The basketball gods have not been good to the Massachusetts men’s basketball team when it comes to pulling out close games that come down to the final seconds.
Going into Saturday afternoon’s game, UMass (12-10, 2-7 Atlantic 10) had a slew of games that have fit this bill whether it be the Mississippi game or last Saturday’s loss to Fordham, among others. The Minutemen’s second matchup of the season with George Mason (14-7, 4-4 A-10) provided another tick in that column of heart-breakers with UMass falling 76-74 to the Patriots.
For the Minutemen, the first half was filled with disjointed play and saw UMass shoot just 39.4 percent from the field, including mediocre 3-for-14 from the 3-point line.
The second half told a different story as UMass the used the heightened excitement of the Mullins Center crowd to some inspired play as it outscored GMU 40-33 in the final 20 minutes of play. Seven 3-pointers and nine blocks gave fans a glimpse of what the Minutemen can be when they are locked in on both ends of the floor.

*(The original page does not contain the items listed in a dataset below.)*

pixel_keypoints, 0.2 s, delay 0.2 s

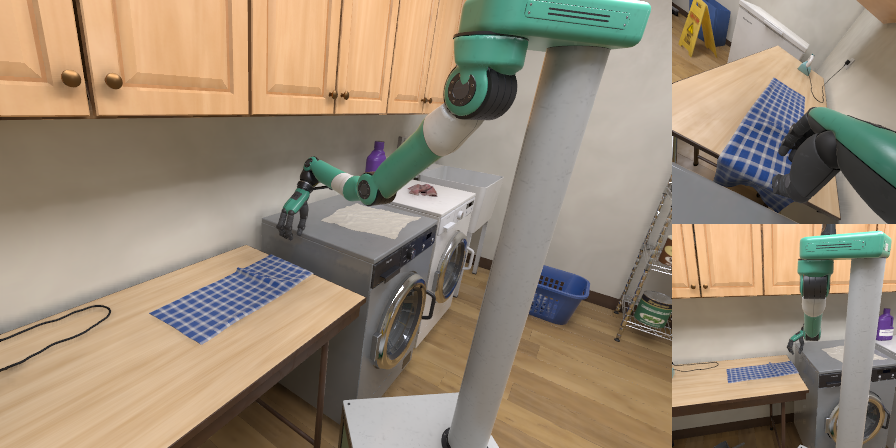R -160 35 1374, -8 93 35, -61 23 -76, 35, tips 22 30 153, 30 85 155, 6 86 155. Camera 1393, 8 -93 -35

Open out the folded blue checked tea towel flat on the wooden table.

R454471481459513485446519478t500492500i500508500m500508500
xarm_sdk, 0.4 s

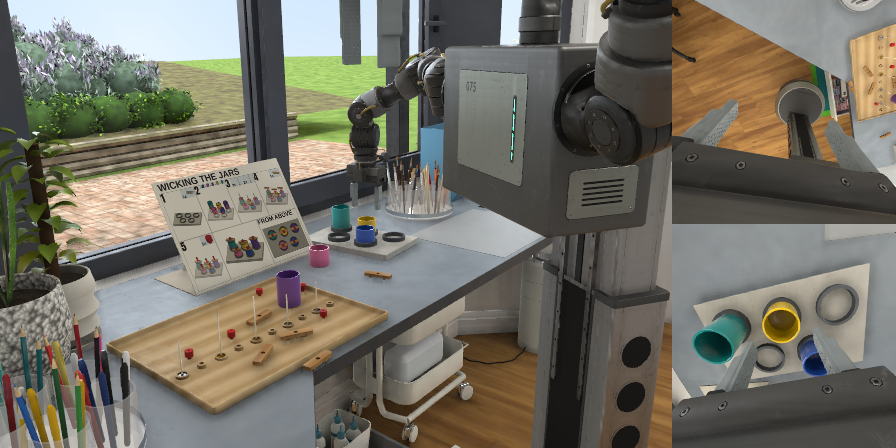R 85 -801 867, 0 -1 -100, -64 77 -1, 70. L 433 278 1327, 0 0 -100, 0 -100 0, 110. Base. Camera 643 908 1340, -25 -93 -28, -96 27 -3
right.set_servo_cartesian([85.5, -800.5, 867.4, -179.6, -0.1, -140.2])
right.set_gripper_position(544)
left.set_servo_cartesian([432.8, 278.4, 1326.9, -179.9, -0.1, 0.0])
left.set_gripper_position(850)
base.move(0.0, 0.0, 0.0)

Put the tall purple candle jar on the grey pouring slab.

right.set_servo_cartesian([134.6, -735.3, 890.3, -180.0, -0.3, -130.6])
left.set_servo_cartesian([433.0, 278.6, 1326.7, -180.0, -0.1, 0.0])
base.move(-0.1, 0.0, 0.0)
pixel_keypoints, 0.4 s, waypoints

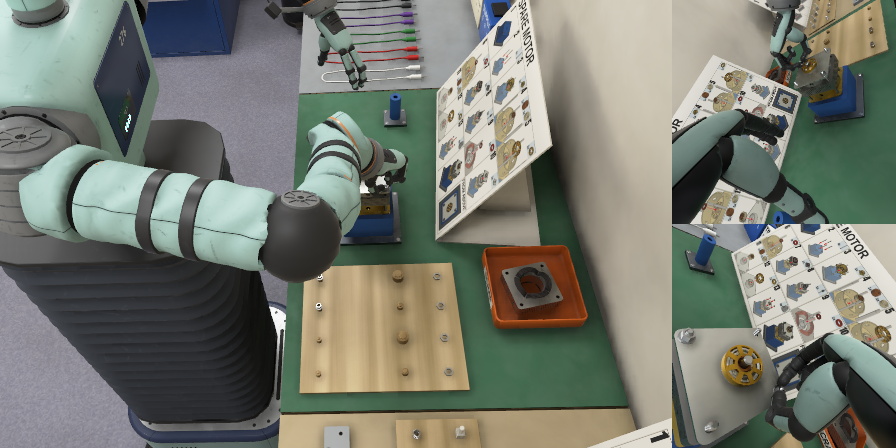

UMass coach Derek Kellogg was happy with the effort in the second half and thought it was just minor mistakes prevented the Minutemen from coming out with a win on Saturday.
“I thought at the end of the game we executed just about everything,” Kellogg said. “I told the guys in the timeouts, we just didn’t make a few of the plays, missed a couple free throws and then they executed a late-game free throw miss to get try to get a 3 off that was wide open. We’ve got to keep doing the right stuff in everything we do to make sure those balls bounce your way.
Guard Donte Clark came off the bench for the first time this season, but still managed to lead the Minutemen in scoring with 13. The junior echoed similar sentiments to his coach.
“Yeah I think we can build off the good things. I don’t want to say we’re doing a lot of bad things, but we’re making some minor mistakes that are hurting us,” Clark said. “Like towards the end of the game and stuff like that and throughout the game and probably the way we started off games, sometimes we start off kind of slow which gives the team confidence and they take the lead and we’re playing from behind.”
Clark has been up and down throughout the season offensively, sometimes being the leader on that end of the floor while at other times struggling to find his groove and disappearing. Despite his inconsistencies, he came into Saturday leading the team with 13.4 points per game. Clark will look to lead offensively moving forward.
“From here on out, I’m trying to be more aggressive with the way I play for the rest of the season,” Clark said.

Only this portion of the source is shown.